Whatever turd of a Democratic candidate is vomited up in the future will be slavishly supported by an increasingly large chunk of the Dem voting base.
Suppose there's a third party leftist candidate running for President or another office. Threatens to split the Dem vote! They have some minor scandal, stole some paperclips from the office. Will this be a huge scandal in the eyes of Dem voters? Yes, yes it will. It's not scandal fatigue. Some scandals still count. Just not Dem scandals (to Dem partisans) or Republican scandals (to Republican partisans).
BroD says:
Agree that the Burisma crap was an inept attempted reprise of 'butter emails.' Still, I will not vote for Hunter Biden this election.
wetcasements says:
"Things that would have been campaign- or career-ending in 1990 just aren't going to move the political dial anymore."
And yet, can you imagine a young governor from Arkansas (rhymes with "Blinton") rising to prominence and then the presidency by dodging multiple sex-assault accusations over two decades or so of life in public office, in an age of #MeToo and TMZ?
I grant your point that scandals de jour don't really have sticking-power post-Trump, but I think #MeToo is here to stay and is a game-changer. (And this is a very good thing!)
FWIW, I would vote Clinton over Bush or Dole again, but IMO Clinton as a prominent national Dem contender just wouldn't be possible today, unless he somehow learned to curb his predatory behavior.
tl,dr: Yes we are scandal-overloaded. But post-Weinstein, we are primed to dump ideological fellow-travelers when they act like creeps. Republicans not so much, of course.
defineandredefine says:
@ wetcasements –
True, but I would add that Clinton's scumbaggery led to an impeachment. But Enron and Iraq didn't quite rise to that level.
Speaking of double standards…
democommie says:
"we are primed to dump ideological fellow-travelers when they act like creeps. Republicans not so much, of course."

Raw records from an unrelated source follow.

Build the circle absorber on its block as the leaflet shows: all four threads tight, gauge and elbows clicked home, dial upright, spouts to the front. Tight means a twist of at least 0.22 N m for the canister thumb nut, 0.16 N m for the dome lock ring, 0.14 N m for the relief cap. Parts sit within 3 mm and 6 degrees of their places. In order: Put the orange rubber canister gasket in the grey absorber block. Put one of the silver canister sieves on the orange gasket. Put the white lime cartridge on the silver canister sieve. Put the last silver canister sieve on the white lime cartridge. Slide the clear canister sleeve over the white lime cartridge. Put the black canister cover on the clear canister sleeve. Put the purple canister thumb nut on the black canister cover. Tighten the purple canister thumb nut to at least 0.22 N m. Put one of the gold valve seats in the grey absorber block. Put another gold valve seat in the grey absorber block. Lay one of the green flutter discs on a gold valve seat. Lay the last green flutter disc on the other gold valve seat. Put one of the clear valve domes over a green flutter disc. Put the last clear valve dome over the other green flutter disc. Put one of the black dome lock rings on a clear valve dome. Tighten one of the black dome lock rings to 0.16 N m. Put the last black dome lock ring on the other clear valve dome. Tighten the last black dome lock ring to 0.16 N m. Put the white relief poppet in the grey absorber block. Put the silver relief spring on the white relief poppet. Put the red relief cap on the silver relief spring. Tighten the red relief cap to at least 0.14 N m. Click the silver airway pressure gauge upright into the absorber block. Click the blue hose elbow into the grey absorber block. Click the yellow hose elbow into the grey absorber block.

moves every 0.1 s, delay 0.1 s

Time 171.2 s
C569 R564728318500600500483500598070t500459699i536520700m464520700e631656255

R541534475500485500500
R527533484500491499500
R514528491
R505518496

Swap out, "so much", for "at all". and we're in agreement.
CM says:
The danger from a fake scandal is the same danger from any dysinfo campaign: low-information voters hear that there was something about a Biden laptop and some scandal, then they take the 'corruption' metric out of their decision-making calculus because 'both sides'. Noise always has an effect.
BlakeFelix says:
Hm, I'm not convinced that the laptop isn't genuine, and that there isn't something there that could tip the election. Timed to where it will be hard to say. Biden has a good lead but not an insurmountable one, I'd average predicctit and 538 to get like 70% Biden, 30% Trump. And much like the email thing, it seems like it at least smells like a real scandal to me. Neither bleach bitting correspondence that the law mandated be preserved, nor having Ukrainian oligarchs giving your kid millions of dollars inspires confidence in either their honesty or competence. But since Trump has clearly had his chance and demonstrated neither honesty or competence Biden will get my vote like Hillary did. But if Trump gets reelected, I bet the laptop will have played a role, if only as a distraction from the second wave of COVID and the climate going haywire.
democommie says:
The GOP knows how to do two things.
The first thing is to take it up the ass from their sponsors while fucking everyone else–incuding the people that they KNOW vote for them.

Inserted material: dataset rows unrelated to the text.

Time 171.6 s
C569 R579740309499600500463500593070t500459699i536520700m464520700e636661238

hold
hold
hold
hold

Whatever the second thing is they never stop doing the first one for long enough to try it.
I would dare say that ALL major political parties are corrupt as fuck–it's in the nature of things.

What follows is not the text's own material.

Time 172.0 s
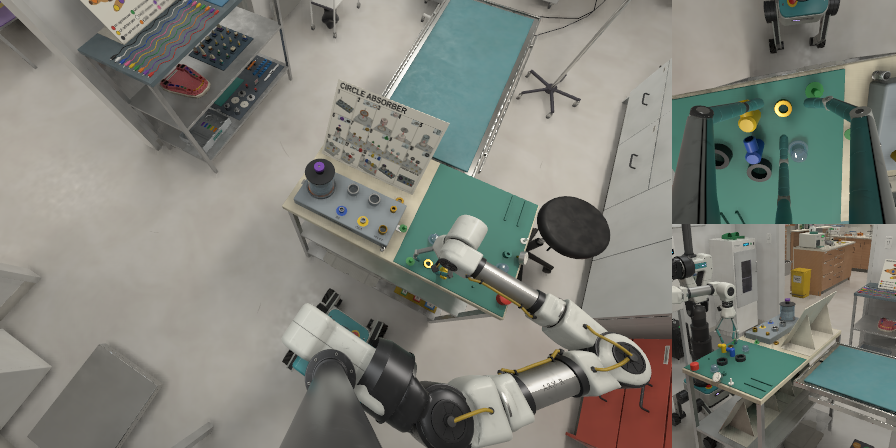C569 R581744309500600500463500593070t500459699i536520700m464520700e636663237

Saying that the dems and the GOP are equivalent is not only untrue, it's what they want.
anotherbozo says:
I'm still left in the dark as to whether Jeff Toobin's career is over, or just paused. If the former, maybe it's thanks to the sensitivities of the Left than to that of our benumbed society generally. We are a fussy bunch.
Slipknot says:
Let's hope the Biden Crime Family wins the White House…so they can continue their sexual predatory behavior unabated.
democommie says:
@ Slipknot:
So, what, you're suggesting that we leave a KNOWN sexual predator in the Oval Office?